In order to obtain an acceptable metallurgical bond by the CRB process, it is essential to remove any contaminants and oxide layers on the surface of the strips to be joined. The best method reported in the literature for surface preparation is degreasing followed by scratch brushing [10,22]. Using this method in this study, the Cu strips were degreased in an acetone bath before each side of the strips was scratch brushed using a stainless steel circumferential brush (90 mm in brush radius and 0.25 mm in wire diameter). Thus, the initial surface roughness of the samples increased from 0.5 μm to about 4.1 and 4.6 μm in the longitudinal and transverse rolling directions, respectively. A mechanical dispenser was then used to disperse CNTs uniformly over one of the scratch brushed surfaces. Finally, two strips were stacked over each other and fastened at both ends with steel wires.

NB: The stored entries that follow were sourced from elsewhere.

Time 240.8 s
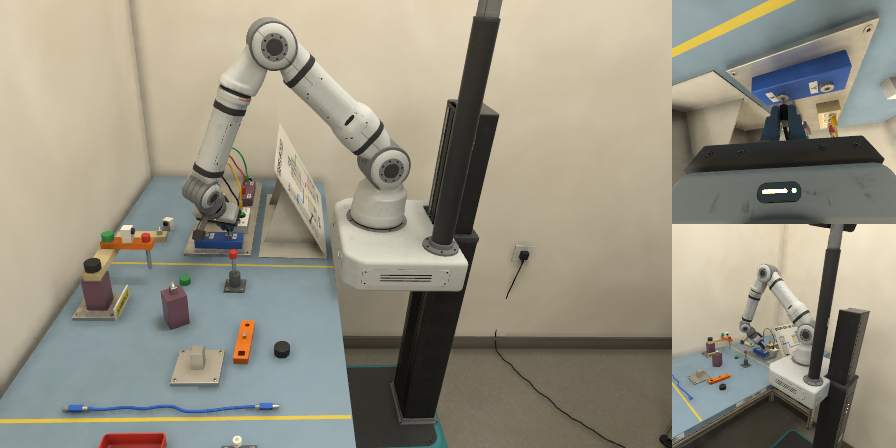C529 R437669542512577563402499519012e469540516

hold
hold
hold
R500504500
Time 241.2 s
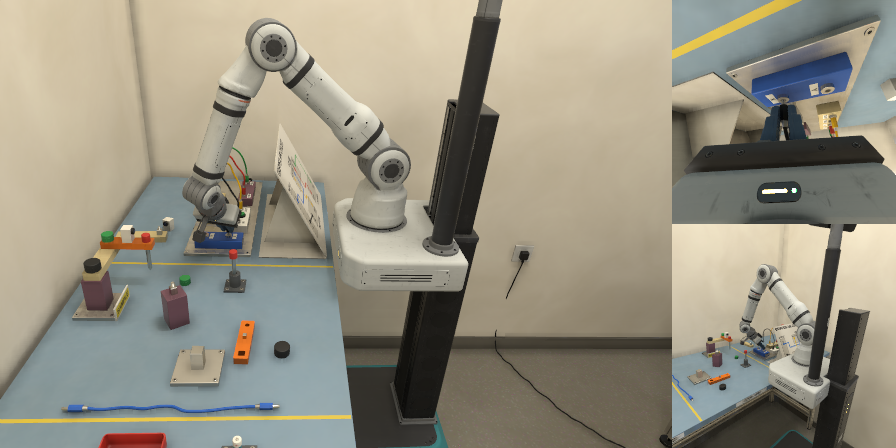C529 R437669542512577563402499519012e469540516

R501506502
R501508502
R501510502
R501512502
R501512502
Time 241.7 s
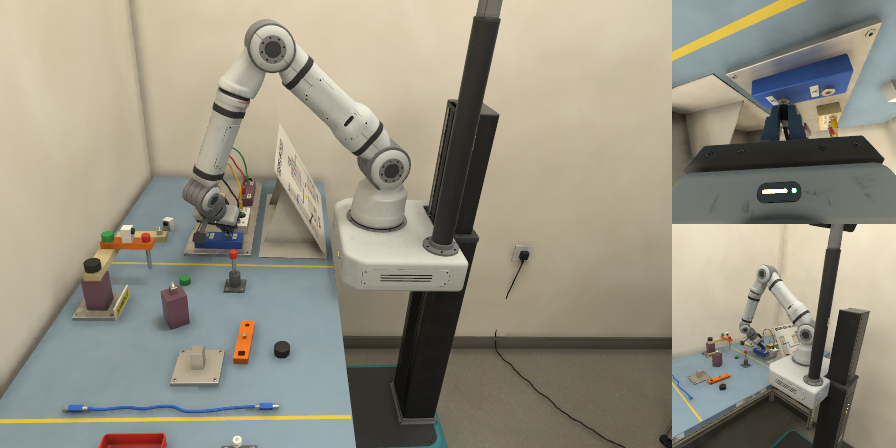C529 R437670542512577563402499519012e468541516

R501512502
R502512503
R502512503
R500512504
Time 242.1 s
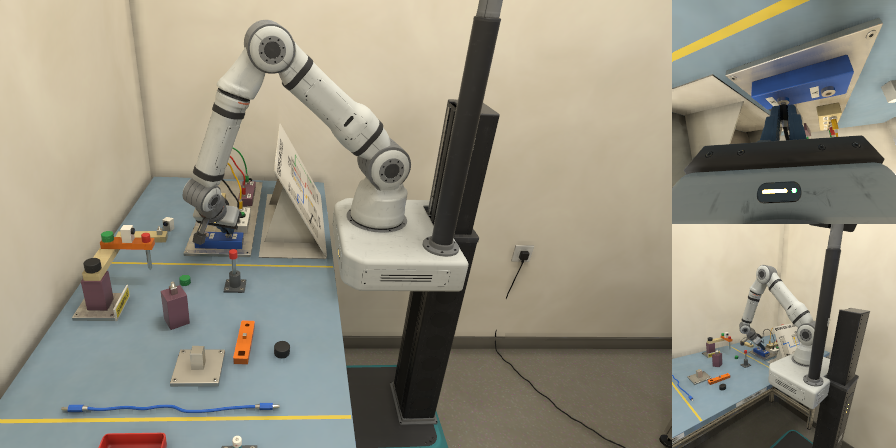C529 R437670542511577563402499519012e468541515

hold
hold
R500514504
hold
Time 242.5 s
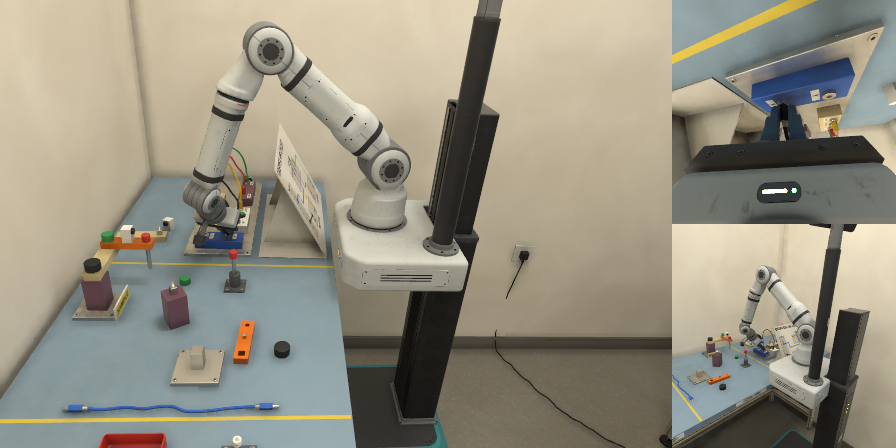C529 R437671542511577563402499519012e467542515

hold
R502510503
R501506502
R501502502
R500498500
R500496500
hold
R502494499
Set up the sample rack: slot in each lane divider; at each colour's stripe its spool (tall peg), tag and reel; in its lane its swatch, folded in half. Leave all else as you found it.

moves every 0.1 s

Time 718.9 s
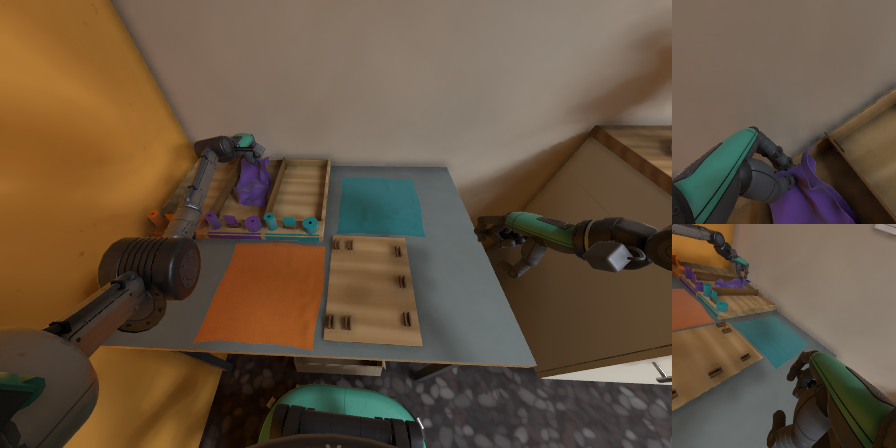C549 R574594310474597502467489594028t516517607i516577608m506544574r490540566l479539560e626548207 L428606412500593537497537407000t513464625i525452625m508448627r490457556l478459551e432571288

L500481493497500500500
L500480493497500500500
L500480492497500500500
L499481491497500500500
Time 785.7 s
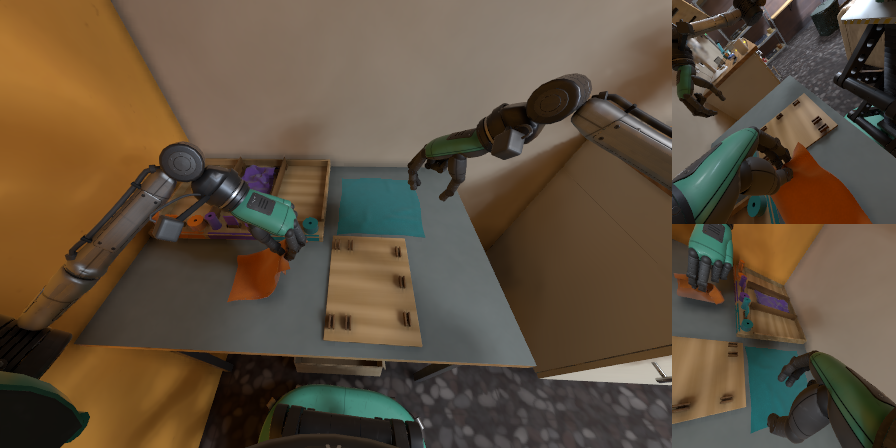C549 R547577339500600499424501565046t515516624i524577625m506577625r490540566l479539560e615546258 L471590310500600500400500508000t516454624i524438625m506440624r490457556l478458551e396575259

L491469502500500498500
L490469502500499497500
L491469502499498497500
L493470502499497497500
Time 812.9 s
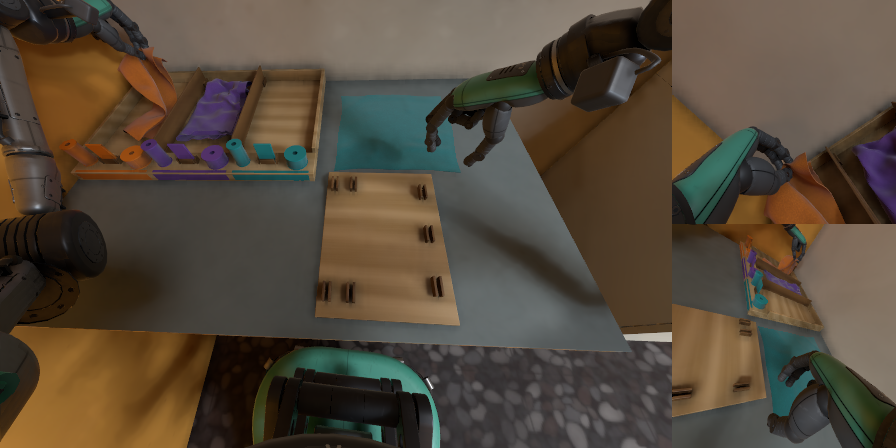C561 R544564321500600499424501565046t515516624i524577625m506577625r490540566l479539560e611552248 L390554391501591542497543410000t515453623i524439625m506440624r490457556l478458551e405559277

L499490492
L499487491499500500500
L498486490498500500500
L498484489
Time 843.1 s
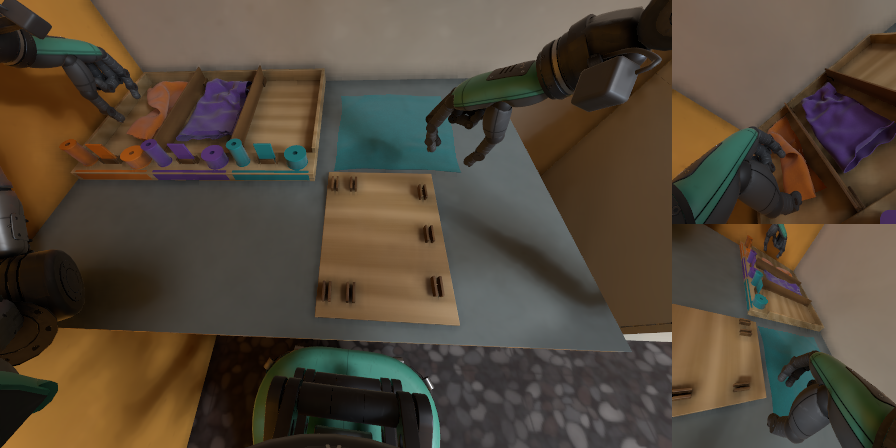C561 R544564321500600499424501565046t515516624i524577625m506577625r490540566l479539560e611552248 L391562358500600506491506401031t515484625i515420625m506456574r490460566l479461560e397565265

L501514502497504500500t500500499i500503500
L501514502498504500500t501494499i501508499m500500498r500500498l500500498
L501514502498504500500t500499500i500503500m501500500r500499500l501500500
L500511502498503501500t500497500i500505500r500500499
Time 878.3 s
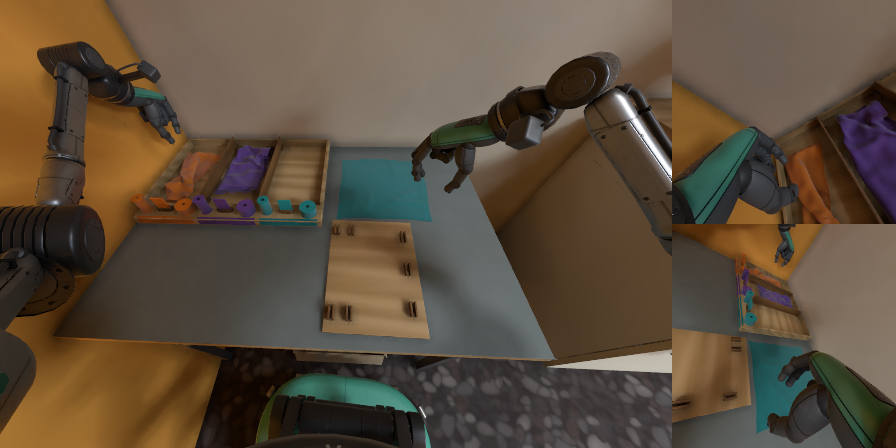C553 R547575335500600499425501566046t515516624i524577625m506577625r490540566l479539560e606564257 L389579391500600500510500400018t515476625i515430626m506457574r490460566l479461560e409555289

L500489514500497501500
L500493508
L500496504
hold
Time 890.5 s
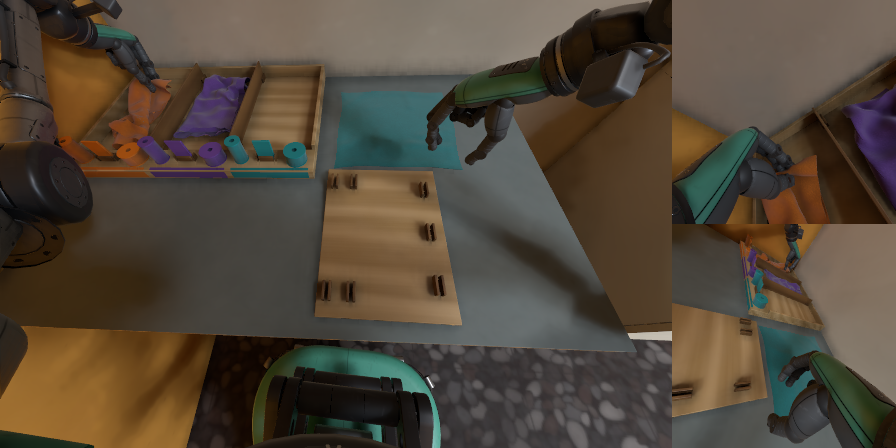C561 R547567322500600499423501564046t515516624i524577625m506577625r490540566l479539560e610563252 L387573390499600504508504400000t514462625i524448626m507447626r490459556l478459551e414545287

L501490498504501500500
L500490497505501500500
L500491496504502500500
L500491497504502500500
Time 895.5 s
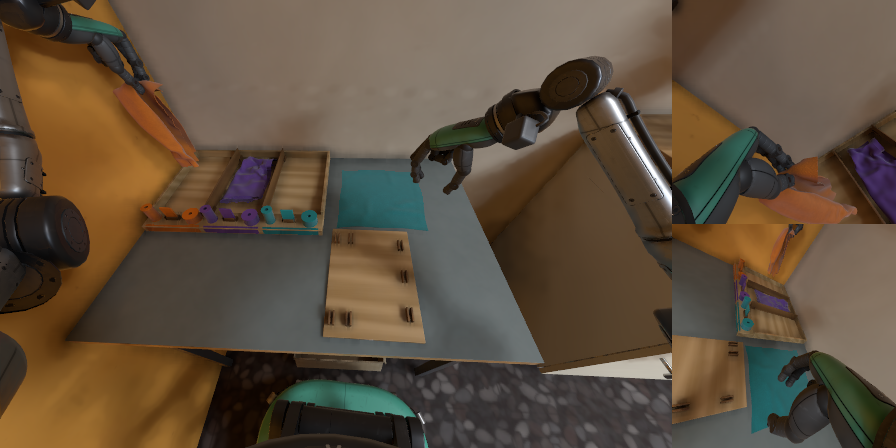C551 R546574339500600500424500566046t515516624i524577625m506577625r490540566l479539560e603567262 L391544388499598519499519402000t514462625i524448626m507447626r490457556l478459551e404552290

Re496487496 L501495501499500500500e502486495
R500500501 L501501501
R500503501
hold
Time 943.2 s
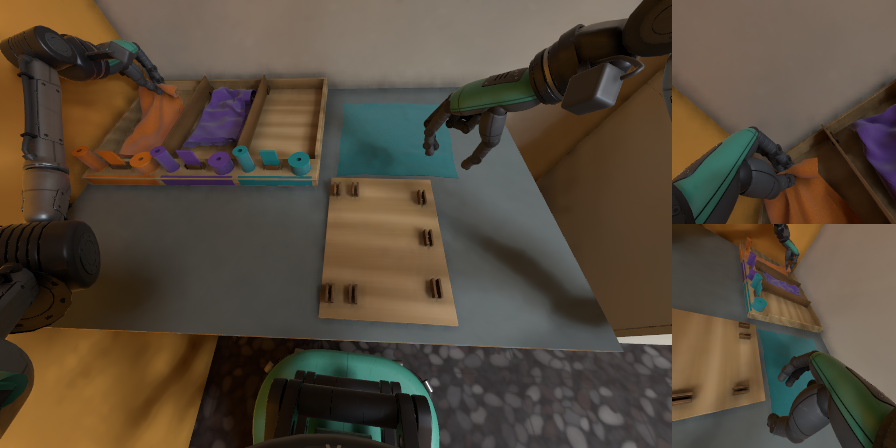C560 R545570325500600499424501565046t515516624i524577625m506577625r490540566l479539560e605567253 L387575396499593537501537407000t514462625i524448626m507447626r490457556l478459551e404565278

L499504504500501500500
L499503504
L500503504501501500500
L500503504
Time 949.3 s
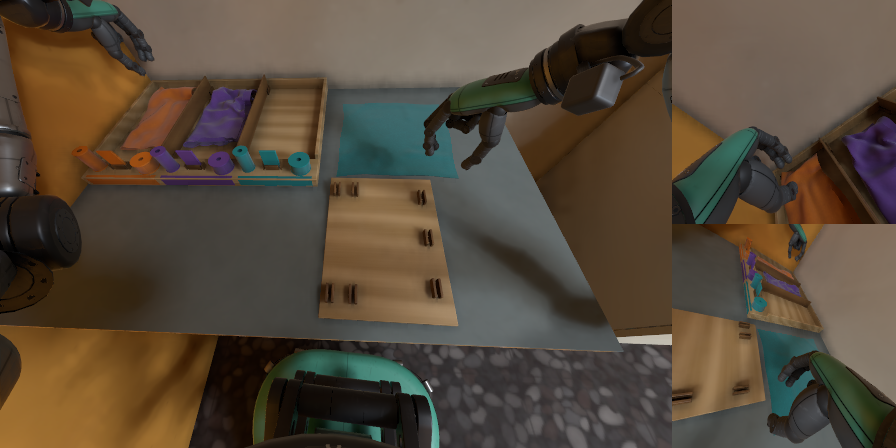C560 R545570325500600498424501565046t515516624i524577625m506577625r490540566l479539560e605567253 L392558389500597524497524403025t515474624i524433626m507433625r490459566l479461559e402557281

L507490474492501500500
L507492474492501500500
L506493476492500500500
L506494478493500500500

The roll bonding process was performed at a rolling speed of 2 mm/min with no lubrication using a laboratory rolling mill with a loading capacity of 20 tons and a roll diameter of 125 mm. The samples were carefully handled to avoid renewed contamination and the time between surface preparation and rolling was kept to less than 120 s in order to minimize the likely reoxidation of the prepared surfaces. A series of samples were roll bonded at different thickness reductions (from 35 to 90%) and CNT contents (between 0 and 2.5 vol.%) to investigate the effects of CNTs. Figure 3 depicts a schematic illustration of the CRB process.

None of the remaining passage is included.